単一粒子の化学分析が明かす、有機物に富む爆轟すすの正体

Farley, R.N., Lee, J.E., Huber, R.C., Stricklin, M.A., Wurth, K.N., Aiken, A.C. “Single-particle chemical analysis reveals organic-rich detonation soot products.” Communications Chemistry 2026, 9, 77. https://doi.org/10.1038/s42004-025-01879-3

背景

 高性能爆薬の爆轟は、極端な高温高圧のもとで多様な微粒子(PM)を生じ、その組成は爆薬の種類や製造法を推定する法科学的な手がかりや、すすの生成過程を理解するうえで重要であることから研究が進められている。
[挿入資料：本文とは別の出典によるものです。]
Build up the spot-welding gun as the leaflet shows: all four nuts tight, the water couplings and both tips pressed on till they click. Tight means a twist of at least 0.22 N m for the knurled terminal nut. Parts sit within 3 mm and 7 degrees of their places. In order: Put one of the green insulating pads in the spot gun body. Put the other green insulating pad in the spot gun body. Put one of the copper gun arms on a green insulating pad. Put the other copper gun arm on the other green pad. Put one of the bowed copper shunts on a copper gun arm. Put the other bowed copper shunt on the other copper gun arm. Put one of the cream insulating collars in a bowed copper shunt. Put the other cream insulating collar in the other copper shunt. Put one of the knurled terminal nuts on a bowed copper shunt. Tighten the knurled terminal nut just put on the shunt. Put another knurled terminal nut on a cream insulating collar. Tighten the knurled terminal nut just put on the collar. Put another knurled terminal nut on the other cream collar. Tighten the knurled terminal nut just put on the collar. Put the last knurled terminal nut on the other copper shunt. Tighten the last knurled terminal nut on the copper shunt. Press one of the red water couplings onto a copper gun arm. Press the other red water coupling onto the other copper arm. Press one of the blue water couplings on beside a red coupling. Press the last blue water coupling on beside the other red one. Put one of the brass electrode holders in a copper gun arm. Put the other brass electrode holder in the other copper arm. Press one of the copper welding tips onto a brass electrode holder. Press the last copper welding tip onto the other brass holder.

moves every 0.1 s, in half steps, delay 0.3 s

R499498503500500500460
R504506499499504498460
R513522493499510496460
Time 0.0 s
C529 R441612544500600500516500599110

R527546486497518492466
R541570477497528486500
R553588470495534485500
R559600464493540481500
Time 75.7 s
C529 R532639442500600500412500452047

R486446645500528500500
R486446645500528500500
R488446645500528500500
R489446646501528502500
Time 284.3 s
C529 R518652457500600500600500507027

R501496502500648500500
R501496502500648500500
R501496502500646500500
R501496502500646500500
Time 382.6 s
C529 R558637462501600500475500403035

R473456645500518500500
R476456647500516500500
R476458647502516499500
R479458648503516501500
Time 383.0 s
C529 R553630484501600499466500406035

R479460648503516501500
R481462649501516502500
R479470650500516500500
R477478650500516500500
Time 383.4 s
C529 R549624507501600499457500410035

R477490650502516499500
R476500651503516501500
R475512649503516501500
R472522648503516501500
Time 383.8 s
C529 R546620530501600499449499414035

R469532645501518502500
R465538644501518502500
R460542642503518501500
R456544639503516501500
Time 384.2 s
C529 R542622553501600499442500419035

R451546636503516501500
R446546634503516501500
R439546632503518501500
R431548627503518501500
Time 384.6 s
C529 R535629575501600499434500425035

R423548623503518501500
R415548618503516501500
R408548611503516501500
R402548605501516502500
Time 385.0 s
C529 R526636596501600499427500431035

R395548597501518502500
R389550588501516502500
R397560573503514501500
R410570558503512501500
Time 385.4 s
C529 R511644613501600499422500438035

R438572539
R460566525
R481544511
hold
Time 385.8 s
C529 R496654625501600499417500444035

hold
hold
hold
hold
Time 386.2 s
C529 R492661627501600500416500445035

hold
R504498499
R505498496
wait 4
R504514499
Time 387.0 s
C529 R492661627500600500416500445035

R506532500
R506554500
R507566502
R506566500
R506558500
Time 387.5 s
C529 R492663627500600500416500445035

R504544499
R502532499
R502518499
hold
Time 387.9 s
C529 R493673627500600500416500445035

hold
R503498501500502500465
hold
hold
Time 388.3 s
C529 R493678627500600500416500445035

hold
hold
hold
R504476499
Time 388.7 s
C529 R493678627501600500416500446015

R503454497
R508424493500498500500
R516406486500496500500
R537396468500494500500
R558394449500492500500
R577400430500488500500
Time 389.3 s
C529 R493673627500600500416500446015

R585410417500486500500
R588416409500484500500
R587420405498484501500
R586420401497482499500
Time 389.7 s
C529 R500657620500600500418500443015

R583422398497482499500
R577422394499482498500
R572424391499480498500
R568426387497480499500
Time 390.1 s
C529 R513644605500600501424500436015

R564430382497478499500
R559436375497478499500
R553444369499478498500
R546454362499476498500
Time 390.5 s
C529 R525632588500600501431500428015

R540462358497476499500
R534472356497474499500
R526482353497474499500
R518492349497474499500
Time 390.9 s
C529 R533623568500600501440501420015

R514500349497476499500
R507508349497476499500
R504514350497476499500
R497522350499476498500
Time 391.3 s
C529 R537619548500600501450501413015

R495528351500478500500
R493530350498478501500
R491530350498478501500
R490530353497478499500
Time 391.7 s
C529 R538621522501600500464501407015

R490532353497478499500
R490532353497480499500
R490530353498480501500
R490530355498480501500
爆轟すすに含まれる炭素は同素体が多彩で、炭素がダイヤモンド構造に凝集した爆轟ナノダイヤモンド(DND)、グラファイト、球殻状の炭素オニオン、フラーレン様構造などが知られ、とくにDNDは研磨剤や潤滑添加剤としての工業利用の観点から詳しく調べられてきた。個々の粒子ごとに化学組成を測る手法として、粒子をレーザーで加熱蒸発させて質量分析するすす粒子エアロゾル質量分析(SP-AMS)や、走査電子顕微鏡とエネルギー分散X線分光を組み合わせたSEM-EDSが用いられる。

従来の問題点

 しかし、従来の研究は黒色炭素(無機炭素)の構造解明に偏り、粒子集団の平均的な性質や表面像の観察が中心であった。個々の粒子の化学的な混合状態や、揮発しにくい有機成分、炭素粒子への金属の取り込みはほとんど調べられておらず、有機成分は酸処理や真空下での分析で失われやすいため見落とされてきた。

結果

 そこで本研究では、TNT40%とRDX60%からなる軍用爆薬Composition Bを、樹脂(PMMA)による閉じ込めの有無や定常・過駆動といった条件を変えて爆轟させ、乾式分散でエアロゾル化した粒子をSP-AMSとSEM-EDSで単一粒子レベルまで分析することで解決した。PM2.5質量の50.5〜71.4%が黒色炭素、22.5〜43.4%が難揮発性の有機炭素であり、これまで見過ごされてきた有機成分が主要構成要素であると判明した。閉じ込め実験では多環芳香族炭化水素に富む粒子が現れ、アルミニウム・カリウム・ナトリウムなどの金属が炭素粒子に内部混合していることをSEM-EDSで確認し、観測できる粒径範囲を100 µmまで広げた。ここで黒色炭素が質量スペクトル上でどう断片化するかを較正するため、市販の参照標準試料としてAdámas Nanotechnologies社製の爆轟ナノダイヤモンド(製品番号DND2)を用い、グラファイト粉末やフラーレンすす等と断片化パターンを比較した。DND標準は大きな炭素クラスターの寄与が小さいという固有の挙動を示し、爆轟すす中のナノダイヤ成分を識別する基準を与えた。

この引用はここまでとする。